Il convient aussi de noter que le gouvernement a déjà taxé certaines de ces entreprises, notamment les assureurs, qui ont souligné qu'ils devaient supporter des charges importantes en cas de catastrophe ou lors de transferts décidés par le gouvernement. Chaque situation étant unique, la création d'une fiscalité d'exception, peu adaptable et déconnectée de la réalité économique et des évolutions conventionnelles, pourrait s'avérer inefficace.

Derrière l'idée de taxer les superprofits se cache le sentiment de faire participer de grands groupes aux moyens colossaux à la solidarité nationale. Mais est-ce la réalité ?

En cas de taxation des superprofits, le risque est évident : les consommateurs pourraient être les premières victimes, confrontés à des hausses de prix, tandis que les salariés pourraient voir leurs augmentations de rémunération diminuer. De même, il est important de souligner que les actionnaires pourraient également subir une réduction des dividendes versés. Bien que les actionnaires suscitent rarement la compassion, même s'ils peuvent inclure des épargnants modestes ou moyens, les conséquences sont beaucoup plus préjudiciables pour les consommateurs et les salariés. Pourquoi un tel risque pour eux ? Parce que l'entreprise est susceptible de répercuter le coût de la fiscalité sur les prix de vente ou sur les salaires. Il convient de noter que, en règle générale, les entreprises réalisant des bénéfices sont celles qui offrent les meilleures pratiques sociales, que ce soit dans le secteur du luxe ou, par exemple, dans la pétrochimie.

Il est par ailleurs important de comprendre les raisons derrière ces superprofits. Par exemple, dans le domaine de l'énergie pétrolière, les bénéfices importants sont distribués pour faire face à la diminution du nombre d'investisseurs intéressés par ce secteur. Or, malgré les efforts en faveur des énergies alternatives, le pétrole reste une ressource nécessaire, tout comme les entreprises pétrolières Ainsi, taxer fortement des entreprises telles que Total Energy ne serait pas forcément dans l'intérêt général, car cela pourrait compromettre la présence d'une grande entreprise française qui joue un rôle dans la transition énergétique. De manière plus générale, la demande de taxation des superprofits. 

De manière générale, la taxation des superprofits est une mesure demandée par une grande partie de la classe politique depuis la crise covid et le début de la guerre en Ukraine. Mais est-ce réellement un projet viable ?

C'est une idée trompeuse. En réalité, imposer une taxe sur les superprofits ne suffira pas à résoudre l'intégralité du déficit et de l'endettement public français. Comme mentionné précédemment, taxer une entreprise revient avant tout à taxer les ménages, les salariés et donc les actionnaires.

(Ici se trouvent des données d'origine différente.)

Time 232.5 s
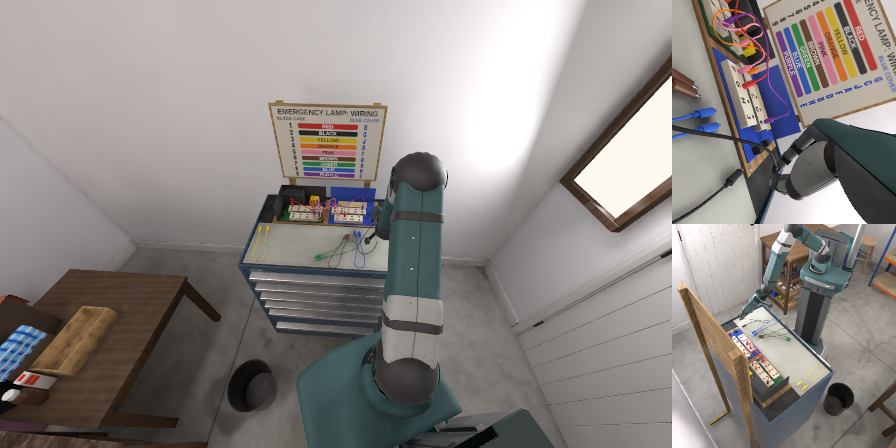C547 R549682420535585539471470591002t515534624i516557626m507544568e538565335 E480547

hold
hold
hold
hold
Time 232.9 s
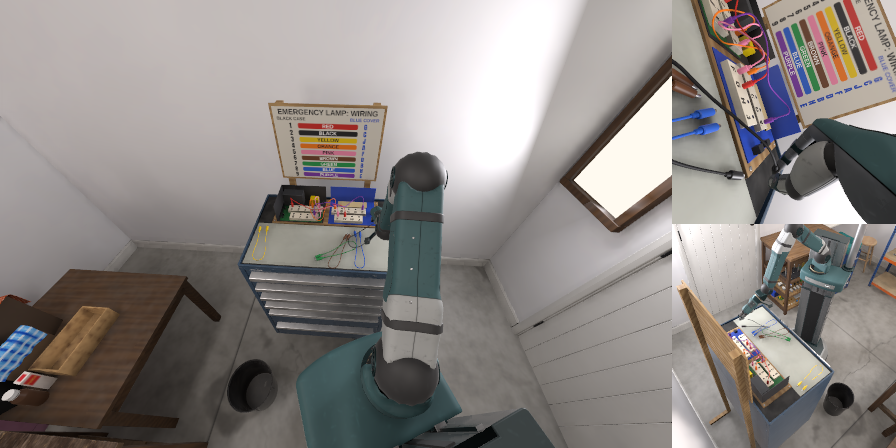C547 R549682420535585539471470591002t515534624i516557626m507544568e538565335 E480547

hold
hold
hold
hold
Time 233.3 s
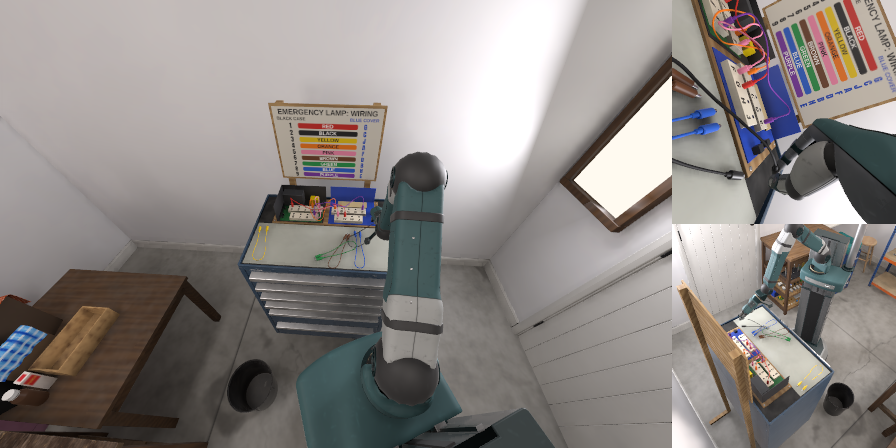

Pourtant, nous avons besoin d'actionnaires pour financer la transition énergétique, ainsi que d'épargne. La question se pose alors sur les conditions qui permettent l'émergence de superprofits.

Si de tels bénéfices exceptionnels sont réalisés, cela peut signaler un dysfonctionnement du marché. Ce dysfonctionnement peut être attribué à un manque de concurrence ou à des situations de rente. Dans de tels cas, il incombe aux autorités publiques d'assurer le bon fonctionnement du marché en favorisant une concurrence plus robuste et en luttant contre les monopoles et les oligopoles.

Il est curieux de constater que les gouvernements ont souvent tendance à favoriser les champions nationaux et les grandes entreprises au détriment des petites. Paradoxalement, ces politiques peuvent être à l'origine des superprofits, en raison de la législation en vigueur.